The bottom line is that only rich people derive a significant proportion of their income from stock dividends. So a tax cut on dividends is a tax cut for the rich, and an increase mainly hits the rich as well.

When George W. Bush took office dividends were taxed like any other income to individuals, which meant the top rate was about 40%. The Bush Tax Cuts for the Rich reduced the rate to 15%. John McCain wants to retain the 15% rate.

Democrats in Congress say they want to reverse the Bush Tax Cuts for the Rich. So if they had their way, the maximum tax rate on dividends would end up around 40%. If McCain is elected they can put that into effect. They don't need to worry about a McCain veto. All they have to do is let the Bush tax cuts expire.

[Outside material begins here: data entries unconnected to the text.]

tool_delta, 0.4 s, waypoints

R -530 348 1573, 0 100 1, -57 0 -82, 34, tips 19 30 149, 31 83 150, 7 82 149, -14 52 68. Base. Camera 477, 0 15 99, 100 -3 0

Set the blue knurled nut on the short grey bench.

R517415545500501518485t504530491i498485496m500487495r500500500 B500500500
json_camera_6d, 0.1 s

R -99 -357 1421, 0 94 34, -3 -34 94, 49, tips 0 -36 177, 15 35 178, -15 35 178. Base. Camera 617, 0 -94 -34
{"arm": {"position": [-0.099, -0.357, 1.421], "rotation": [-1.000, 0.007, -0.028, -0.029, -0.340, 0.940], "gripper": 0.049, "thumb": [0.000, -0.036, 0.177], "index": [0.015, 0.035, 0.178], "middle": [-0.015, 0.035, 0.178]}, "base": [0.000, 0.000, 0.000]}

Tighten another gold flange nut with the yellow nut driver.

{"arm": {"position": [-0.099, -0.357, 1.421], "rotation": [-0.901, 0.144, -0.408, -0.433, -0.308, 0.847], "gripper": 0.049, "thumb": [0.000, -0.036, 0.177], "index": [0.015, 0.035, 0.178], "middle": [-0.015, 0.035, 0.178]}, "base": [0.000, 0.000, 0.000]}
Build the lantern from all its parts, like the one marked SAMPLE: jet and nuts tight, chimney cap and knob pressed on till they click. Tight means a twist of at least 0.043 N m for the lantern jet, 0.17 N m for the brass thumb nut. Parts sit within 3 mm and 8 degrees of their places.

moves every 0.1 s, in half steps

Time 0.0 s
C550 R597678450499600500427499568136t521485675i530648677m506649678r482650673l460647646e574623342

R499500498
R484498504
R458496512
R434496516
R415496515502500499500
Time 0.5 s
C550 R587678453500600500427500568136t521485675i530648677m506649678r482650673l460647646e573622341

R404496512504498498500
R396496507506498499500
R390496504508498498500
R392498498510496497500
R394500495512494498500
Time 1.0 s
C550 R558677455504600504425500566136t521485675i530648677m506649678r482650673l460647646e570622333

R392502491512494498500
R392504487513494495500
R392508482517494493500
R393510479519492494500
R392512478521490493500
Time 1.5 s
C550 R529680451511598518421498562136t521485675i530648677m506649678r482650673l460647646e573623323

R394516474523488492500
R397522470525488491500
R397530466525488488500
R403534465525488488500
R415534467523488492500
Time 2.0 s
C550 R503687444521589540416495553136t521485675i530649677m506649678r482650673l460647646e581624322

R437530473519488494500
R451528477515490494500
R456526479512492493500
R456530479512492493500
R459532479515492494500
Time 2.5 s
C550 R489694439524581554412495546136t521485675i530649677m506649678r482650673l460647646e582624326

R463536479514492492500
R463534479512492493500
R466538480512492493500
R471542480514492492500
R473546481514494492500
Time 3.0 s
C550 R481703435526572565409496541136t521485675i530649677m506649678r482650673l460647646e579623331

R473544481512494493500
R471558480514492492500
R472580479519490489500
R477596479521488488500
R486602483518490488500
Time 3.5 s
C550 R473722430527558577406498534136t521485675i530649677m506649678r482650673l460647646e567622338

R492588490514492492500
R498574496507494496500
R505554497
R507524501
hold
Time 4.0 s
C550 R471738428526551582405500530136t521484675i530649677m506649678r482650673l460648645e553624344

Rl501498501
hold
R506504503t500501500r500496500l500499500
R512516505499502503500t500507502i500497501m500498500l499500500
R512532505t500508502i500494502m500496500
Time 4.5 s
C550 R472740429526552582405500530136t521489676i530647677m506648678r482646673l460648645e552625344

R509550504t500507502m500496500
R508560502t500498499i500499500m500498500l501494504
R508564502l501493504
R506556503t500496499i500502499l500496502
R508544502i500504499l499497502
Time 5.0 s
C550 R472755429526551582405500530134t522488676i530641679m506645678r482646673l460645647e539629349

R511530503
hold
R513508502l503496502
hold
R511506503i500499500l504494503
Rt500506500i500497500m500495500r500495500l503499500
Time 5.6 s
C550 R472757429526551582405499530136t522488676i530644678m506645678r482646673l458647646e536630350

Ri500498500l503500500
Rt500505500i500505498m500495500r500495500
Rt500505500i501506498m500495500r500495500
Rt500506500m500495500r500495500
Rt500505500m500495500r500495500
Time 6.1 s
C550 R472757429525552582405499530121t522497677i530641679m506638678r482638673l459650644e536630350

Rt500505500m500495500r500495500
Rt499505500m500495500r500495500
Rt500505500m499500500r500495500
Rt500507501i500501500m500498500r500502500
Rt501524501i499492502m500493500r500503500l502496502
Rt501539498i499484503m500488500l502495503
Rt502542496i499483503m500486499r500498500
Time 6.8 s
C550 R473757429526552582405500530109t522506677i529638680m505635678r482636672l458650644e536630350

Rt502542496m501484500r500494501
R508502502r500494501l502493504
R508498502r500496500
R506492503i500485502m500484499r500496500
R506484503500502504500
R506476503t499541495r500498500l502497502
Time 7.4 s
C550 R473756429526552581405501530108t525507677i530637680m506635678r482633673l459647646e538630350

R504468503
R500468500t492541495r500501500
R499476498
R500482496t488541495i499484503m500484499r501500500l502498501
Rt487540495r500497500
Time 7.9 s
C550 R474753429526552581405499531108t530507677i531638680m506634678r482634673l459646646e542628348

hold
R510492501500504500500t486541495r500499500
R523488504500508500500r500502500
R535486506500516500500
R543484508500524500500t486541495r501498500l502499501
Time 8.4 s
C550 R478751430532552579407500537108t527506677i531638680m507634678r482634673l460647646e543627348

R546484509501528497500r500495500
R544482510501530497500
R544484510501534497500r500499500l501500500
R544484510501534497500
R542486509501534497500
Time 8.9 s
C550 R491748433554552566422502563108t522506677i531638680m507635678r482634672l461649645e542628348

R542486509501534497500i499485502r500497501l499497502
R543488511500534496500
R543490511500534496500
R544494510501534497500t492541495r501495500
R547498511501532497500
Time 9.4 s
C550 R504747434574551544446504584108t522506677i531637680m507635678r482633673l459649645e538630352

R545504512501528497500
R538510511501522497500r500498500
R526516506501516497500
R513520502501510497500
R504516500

Barack Obama has proposed raising the rate to only 20%. Democrats in Congress would not want to defy a Democratic President, so they would have to pass a new law lowering the dividend tax rate to 20%. The rich will be better off under Obama than under McCain, if this scenario plays out.

Why would Barack Obama want to give the rich a break? Because actually he is from the same economic school as Ronald Reagan, the Chicago School of worshipping free-market capitalism. Barack taught law, a necessary adjunct to free market economics, at the school for years. He is not progressive on economics, but he had to sound progressive to win the Democratic primaries.